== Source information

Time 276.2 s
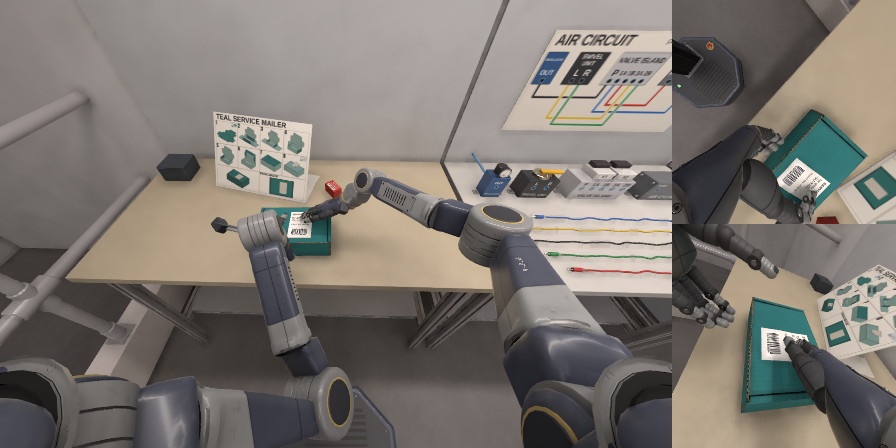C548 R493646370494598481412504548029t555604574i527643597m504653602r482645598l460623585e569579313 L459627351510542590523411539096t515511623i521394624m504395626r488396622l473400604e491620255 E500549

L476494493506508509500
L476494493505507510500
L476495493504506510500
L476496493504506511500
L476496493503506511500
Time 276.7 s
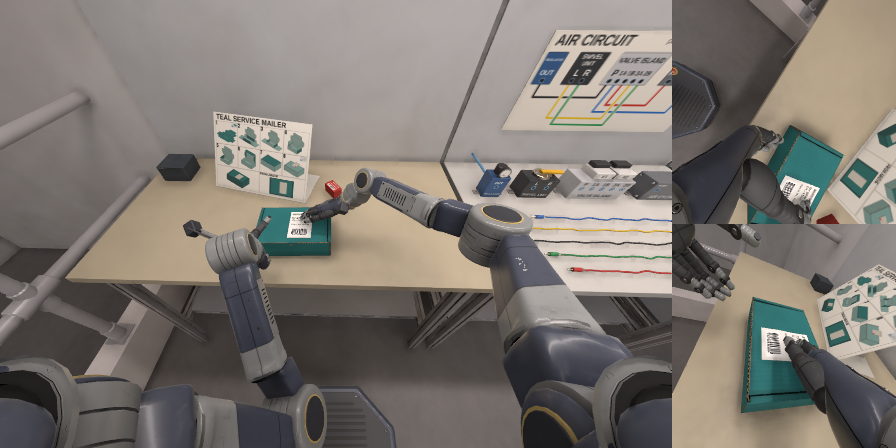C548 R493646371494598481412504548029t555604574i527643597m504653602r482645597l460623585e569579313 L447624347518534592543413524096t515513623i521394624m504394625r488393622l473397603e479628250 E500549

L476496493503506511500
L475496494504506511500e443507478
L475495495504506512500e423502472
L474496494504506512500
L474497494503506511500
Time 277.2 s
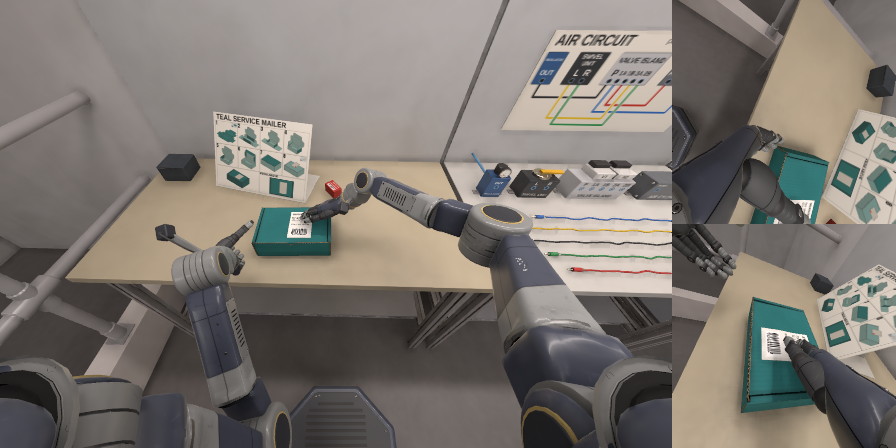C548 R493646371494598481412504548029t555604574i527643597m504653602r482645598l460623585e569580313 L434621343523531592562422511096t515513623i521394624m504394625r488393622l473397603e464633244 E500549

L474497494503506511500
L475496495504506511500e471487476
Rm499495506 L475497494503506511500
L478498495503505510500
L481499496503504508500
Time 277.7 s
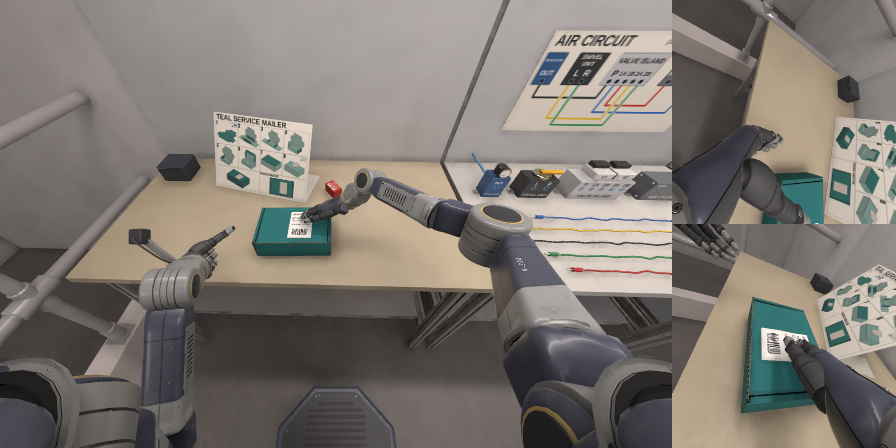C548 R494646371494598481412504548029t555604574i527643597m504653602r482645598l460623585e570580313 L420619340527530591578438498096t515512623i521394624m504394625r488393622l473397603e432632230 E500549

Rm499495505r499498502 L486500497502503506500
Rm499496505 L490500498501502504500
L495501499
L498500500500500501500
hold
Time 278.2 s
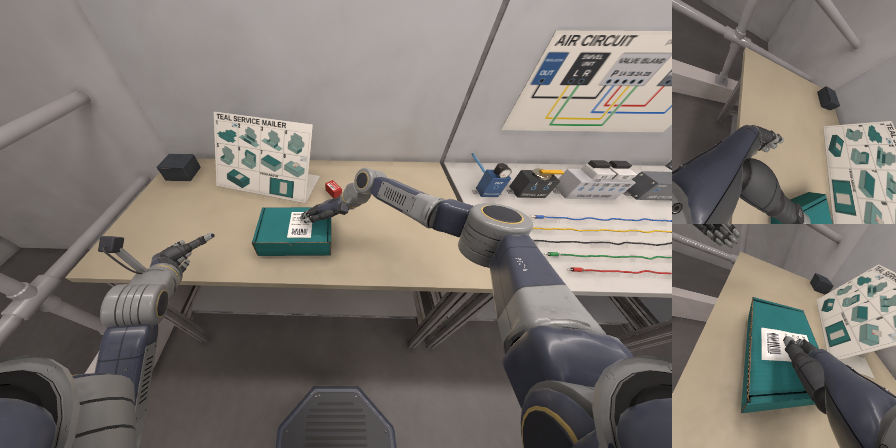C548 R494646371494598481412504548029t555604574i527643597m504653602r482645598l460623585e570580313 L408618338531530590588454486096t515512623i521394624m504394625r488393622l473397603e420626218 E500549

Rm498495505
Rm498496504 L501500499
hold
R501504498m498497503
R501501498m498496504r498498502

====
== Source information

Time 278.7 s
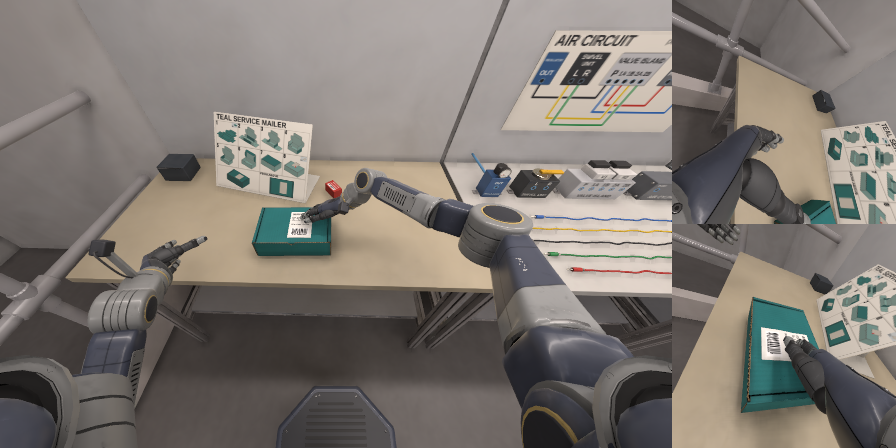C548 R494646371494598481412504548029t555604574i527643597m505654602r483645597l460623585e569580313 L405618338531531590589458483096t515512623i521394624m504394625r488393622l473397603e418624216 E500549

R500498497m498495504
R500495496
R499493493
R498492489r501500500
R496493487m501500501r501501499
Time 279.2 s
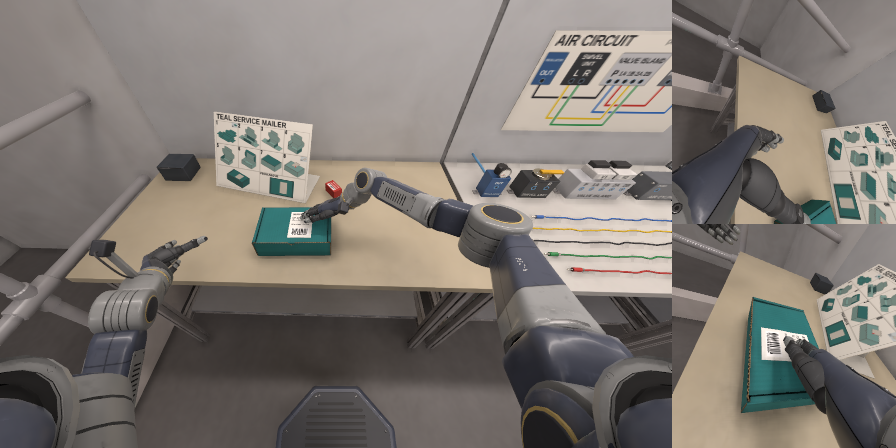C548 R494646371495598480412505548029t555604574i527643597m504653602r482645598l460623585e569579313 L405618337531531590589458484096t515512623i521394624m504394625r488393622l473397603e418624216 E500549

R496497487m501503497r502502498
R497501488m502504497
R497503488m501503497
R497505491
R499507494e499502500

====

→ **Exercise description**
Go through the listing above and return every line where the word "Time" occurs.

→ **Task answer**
Time 276.2 s
Time 276.7 s
Time 277.2 s
Time 277.7 s
Time 278.2 s
Time 278.7 s
Time 279.2 s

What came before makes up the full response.